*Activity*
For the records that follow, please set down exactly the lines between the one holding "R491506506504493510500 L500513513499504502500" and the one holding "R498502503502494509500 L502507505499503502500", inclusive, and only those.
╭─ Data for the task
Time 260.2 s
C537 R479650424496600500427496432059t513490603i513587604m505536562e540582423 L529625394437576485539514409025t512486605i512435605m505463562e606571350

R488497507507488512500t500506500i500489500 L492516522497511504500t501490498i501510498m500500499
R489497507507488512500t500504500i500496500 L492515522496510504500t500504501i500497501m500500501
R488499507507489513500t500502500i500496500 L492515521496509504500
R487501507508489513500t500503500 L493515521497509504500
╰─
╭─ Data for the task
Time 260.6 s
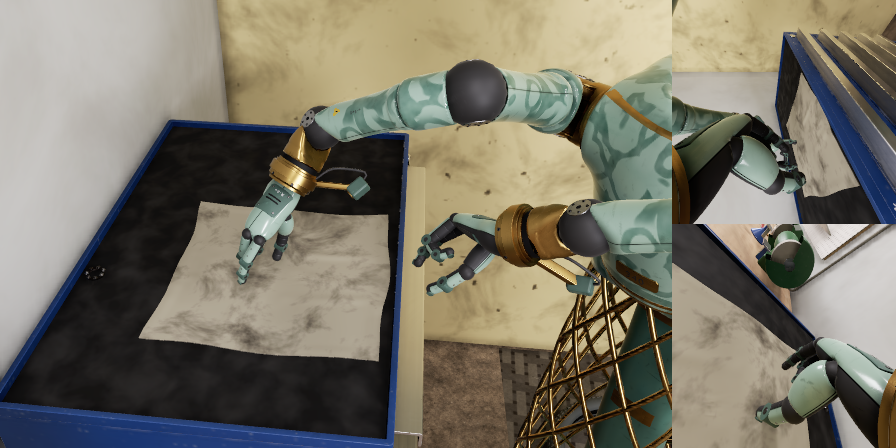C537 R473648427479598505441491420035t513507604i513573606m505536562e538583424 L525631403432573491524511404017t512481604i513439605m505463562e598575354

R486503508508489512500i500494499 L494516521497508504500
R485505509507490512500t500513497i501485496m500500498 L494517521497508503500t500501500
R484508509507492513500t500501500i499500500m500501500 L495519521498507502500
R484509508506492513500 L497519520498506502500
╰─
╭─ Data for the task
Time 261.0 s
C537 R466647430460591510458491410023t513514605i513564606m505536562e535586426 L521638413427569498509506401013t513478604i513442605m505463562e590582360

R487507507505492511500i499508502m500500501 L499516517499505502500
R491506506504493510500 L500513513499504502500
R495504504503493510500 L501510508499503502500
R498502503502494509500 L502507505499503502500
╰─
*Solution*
R491506506504493510500 L500513513499504502500
R495504504503493510500 L501510508499503502500
R498502503502494509500 L502507505499503502500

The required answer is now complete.